I have not previously designed a nontrivial HTTP API, so I apologize if anything here is textbook stuff. I wasn't able to find anything going into this in much detail when I looked.
Let's say I have an API where you can upload some data and then request a potentially long-running operation be performed on this data. To take an example, let's say you can upload a tarball containing some source code, request that it be compiled and run, and then examine the output.

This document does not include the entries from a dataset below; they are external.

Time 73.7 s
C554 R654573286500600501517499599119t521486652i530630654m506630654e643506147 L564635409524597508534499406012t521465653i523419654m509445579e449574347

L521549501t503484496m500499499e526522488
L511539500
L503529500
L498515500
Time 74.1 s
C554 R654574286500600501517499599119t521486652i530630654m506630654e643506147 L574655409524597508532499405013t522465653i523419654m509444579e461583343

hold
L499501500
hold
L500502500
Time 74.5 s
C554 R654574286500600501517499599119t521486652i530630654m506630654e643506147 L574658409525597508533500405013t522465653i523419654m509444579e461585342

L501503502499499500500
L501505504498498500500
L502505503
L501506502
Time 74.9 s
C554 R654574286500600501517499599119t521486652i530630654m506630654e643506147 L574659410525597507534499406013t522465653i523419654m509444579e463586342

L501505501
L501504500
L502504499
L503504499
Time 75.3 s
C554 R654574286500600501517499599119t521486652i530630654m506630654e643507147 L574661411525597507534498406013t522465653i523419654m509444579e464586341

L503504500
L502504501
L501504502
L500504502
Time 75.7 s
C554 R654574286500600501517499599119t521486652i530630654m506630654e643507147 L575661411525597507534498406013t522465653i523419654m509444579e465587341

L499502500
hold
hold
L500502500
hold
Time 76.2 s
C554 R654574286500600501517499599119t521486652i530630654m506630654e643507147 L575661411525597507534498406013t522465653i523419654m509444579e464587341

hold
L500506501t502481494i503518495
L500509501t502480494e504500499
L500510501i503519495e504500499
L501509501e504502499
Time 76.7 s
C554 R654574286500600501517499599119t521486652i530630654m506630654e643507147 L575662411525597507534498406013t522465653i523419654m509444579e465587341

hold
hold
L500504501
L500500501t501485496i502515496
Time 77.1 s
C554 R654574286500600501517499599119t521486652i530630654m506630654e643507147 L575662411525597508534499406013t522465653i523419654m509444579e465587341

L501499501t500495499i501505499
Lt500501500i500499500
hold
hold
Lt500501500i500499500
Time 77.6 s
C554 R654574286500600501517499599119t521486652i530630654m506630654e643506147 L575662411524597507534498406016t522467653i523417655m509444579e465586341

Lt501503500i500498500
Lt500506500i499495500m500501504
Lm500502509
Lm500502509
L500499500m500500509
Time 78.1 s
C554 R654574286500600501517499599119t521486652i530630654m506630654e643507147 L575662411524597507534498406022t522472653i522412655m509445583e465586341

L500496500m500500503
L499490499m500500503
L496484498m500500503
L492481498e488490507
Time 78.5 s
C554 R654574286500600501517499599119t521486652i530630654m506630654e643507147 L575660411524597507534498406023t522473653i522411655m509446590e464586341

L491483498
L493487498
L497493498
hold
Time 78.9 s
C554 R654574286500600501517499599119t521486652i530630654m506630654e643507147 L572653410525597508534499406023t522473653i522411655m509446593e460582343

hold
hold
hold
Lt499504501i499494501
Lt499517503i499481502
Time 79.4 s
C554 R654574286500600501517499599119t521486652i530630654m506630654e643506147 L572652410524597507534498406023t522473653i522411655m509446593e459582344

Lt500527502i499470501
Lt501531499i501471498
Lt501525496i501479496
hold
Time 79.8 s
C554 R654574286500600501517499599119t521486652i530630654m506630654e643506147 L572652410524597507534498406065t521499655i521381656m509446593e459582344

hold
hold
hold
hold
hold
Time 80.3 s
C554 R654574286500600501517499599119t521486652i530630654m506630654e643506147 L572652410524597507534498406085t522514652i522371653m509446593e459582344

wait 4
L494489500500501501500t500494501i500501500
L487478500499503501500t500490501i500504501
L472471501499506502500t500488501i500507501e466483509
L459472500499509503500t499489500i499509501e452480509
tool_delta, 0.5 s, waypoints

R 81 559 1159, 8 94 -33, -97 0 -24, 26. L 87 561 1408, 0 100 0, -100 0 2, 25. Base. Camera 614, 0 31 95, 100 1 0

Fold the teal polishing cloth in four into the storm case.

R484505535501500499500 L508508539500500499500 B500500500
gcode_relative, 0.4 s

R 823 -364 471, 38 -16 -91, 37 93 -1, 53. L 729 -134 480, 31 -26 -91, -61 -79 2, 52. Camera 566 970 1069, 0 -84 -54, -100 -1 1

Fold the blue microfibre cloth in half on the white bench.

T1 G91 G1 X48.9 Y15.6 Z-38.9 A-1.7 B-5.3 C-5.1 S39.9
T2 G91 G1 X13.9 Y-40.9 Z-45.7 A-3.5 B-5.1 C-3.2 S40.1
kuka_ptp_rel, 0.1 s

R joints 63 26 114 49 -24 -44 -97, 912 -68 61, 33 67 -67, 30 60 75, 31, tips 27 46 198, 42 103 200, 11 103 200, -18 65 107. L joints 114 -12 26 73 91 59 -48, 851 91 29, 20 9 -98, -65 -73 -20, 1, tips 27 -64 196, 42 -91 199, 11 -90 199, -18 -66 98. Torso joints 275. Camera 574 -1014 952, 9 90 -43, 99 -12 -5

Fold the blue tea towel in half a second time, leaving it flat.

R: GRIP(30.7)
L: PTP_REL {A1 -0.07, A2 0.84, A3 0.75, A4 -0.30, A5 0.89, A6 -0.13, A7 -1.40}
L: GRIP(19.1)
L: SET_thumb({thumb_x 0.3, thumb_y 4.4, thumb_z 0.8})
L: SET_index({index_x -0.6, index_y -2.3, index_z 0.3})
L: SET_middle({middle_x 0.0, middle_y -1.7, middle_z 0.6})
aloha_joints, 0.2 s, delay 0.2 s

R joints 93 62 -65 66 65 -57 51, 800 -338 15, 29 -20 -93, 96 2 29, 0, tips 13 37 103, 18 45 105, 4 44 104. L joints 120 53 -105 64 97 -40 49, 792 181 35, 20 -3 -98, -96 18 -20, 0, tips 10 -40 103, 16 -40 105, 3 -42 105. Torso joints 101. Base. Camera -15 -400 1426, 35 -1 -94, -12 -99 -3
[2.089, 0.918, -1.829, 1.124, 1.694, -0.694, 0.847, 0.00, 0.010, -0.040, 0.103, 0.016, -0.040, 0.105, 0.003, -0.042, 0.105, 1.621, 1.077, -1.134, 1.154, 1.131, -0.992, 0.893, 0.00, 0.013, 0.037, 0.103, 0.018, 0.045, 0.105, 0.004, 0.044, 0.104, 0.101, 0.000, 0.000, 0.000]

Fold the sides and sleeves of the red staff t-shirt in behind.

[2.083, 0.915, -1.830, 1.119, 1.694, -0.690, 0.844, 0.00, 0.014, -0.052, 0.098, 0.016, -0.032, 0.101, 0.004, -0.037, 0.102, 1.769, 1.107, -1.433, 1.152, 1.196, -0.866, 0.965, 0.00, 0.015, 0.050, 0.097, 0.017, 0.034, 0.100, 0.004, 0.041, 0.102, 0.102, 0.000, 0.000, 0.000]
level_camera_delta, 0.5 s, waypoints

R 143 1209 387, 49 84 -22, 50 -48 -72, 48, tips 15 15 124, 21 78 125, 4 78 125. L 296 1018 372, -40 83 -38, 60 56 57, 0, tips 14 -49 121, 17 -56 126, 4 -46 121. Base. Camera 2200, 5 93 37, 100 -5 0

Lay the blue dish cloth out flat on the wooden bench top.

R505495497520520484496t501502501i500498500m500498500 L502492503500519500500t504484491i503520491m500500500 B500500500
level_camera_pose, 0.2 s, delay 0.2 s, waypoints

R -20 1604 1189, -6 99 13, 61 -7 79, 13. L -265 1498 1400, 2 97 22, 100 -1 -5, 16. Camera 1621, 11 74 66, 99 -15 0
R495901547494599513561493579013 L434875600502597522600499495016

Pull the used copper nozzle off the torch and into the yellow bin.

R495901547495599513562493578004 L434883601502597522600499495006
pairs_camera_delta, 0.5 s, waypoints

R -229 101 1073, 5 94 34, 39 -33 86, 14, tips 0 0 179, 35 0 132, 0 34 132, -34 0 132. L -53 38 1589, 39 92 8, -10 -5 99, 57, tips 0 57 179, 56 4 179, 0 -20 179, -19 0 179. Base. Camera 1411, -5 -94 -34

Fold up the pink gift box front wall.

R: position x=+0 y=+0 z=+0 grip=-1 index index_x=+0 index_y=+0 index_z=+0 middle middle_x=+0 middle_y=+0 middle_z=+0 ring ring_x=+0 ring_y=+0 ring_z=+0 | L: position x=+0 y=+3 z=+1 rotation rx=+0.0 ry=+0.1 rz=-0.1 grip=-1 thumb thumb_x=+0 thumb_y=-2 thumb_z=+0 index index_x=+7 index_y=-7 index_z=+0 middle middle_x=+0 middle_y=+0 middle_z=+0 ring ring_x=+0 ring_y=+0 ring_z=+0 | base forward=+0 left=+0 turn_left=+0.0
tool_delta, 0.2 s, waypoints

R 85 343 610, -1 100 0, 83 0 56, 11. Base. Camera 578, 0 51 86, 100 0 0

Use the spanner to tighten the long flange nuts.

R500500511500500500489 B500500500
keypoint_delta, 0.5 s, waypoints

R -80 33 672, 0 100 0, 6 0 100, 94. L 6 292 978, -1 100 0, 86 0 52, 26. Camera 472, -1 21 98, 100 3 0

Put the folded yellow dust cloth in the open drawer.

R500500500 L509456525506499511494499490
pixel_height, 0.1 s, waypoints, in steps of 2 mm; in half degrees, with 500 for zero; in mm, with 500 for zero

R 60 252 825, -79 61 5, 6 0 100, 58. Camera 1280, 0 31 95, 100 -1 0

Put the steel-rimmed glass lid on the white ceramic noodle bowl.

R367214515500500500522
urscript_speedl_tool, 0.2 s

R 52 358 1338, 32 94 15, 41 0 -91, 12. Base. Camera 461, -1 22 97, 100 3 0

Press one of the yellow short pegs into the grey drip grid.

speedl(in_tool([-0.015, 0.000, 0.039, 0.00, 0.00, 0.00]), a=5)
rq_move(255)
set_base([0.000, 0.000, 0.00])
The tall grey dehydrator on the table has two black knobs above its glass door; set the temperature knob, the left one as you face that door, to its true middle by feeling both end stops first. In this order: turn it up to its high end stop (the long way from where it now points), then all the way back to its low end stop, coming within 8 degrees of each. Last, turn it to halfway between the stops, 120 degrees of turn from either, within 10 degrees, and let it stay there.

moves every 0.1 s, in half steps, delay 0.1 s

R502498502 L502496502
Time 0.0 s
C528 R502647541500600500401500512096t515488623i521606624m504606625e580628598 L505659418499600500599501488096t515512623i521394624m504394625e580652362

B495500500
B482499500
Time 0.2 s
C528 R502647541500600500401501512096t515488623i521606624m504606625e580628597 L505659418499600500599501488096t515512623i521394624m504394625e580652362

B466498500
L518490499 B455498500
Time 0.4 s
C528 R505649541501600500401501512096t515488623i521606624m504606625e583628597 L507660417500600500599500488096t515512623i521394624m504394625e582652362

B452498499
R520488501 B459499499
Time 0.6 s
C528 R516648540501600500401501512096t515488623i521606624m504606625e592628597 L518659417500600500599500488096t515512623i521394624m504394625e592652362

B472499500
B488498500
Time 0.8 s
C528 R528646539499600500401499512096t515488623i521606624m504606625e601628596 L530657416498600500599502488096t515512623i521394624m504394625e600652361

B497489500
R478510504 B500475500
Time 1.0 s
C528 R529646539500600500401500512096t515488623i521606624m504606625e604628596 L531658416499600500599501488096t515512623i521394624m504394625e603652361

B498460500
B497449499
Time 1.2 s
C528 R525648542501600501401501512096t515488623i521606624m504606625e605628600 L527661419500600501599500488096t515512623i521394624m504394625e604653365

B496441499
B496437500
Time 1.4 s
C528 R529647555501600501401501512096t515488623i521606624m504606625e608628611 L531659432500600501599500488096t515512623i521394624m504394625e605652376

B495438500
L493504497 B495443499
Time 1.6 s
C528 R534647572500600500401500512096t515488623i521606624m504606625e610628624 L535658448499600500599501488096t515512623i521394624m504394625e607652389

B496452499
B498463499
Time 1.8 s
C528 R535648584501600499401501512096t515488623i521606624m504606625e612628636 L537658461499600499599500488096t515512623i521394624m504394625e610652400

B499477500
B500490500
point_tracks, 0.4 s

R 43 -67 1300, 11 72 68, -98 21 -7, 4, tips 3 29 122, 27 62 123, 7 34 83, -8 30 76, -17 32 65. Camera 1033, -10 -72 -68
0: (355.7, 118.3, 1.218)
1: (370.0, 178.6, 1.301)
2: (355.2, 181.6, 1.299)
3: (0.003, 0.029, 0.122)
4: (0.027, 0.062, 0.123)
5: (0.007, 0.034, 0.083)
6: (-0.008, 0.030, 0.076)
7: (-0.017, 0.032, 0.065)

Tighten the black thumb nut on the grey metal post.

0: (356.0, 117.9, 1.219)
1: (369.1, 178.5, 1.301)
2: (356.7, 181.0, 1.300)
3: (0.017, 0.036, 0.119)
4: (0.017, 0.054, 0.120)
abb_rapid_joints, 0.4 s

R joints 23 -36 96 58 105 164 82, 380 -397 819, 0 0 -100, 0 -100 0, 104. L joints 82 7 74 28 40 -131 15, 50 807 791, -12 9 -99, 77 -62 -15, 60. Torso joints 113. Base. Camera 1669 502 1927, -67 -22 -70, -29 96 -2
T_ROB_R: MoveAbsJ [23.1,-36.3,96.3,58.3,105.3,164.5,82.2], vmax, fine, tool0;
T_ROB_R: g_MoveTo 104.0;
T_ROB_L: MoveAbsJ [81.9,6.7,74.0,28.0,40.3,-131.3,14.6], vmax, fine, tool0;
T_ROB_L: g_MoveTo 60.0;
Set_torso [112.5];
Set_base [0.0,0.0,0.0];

You could design the API like so. (You can imagine that all the paths below start with something like /session/<id>/ if you like, and obviously I'm leaving out everything that's not directly relevant to the discussion.)
/source
- PUT: Upload tarball of source
/compile
- POST: Request that uploaded tarball be compiled
/compile/status
- GET: Get status of compilation (not started / running / succeeded / failed)
/compile/log
- GET: Show current contents of compiler logfile
/input
- PUT: Upload file for compiled program to take as input
/run
- POST: Request that compiled program be run
/run/status
- GET: Get status of run (not run / running / succeeded / failed)
/run/output
- GET: Get (possibly partial) output of run
There are some potential issues with this design that come down to actions on one endpoint invalidating the results of other endpoints. For example:
- If you have already done a run and upload a new input file using the /input endpoint, this invalidates any previously-obtained values of the /run/status and /run/output endpoints.
- If you have already done a compilation and upload new source, this invalidates any previously-obtained values of /compile/status, /compile/log, and everything under /run
A few potential solutions:
- Send headers with absolutely everything saying it's not allowed to be cached. (Downsides: you lose the ability to cache stuff you'd like to cache; apparently not everything actually obeys these headers, and stuff can get stuck in cache at weird places along the pipeline.)
- I saw one person suggest that you just shouldn't use HTTP GET at all in your API and should make everything POST instead. (Downsides: makes API less intuitive to use; makes you add extra endpoints if you previously had something that would have had both GET and POST methods)
- Redesign API so that everything that can be invalidated by an endpoint is part of that endpoint. If anything can be invalidated by multiple endpoints, combine those into a single endpoint. (Downside: seems like in the long run you likely end up with a single endpoint that you just send extremely complex commands to)
Questions:
- Are any of the above solutions used frequently? Do people have regrets about using them?
- Are there downsides to any of these approaches that I didn't mention above?
- Is anything written about best practices in this situation?
- Are there other options I haven't considered?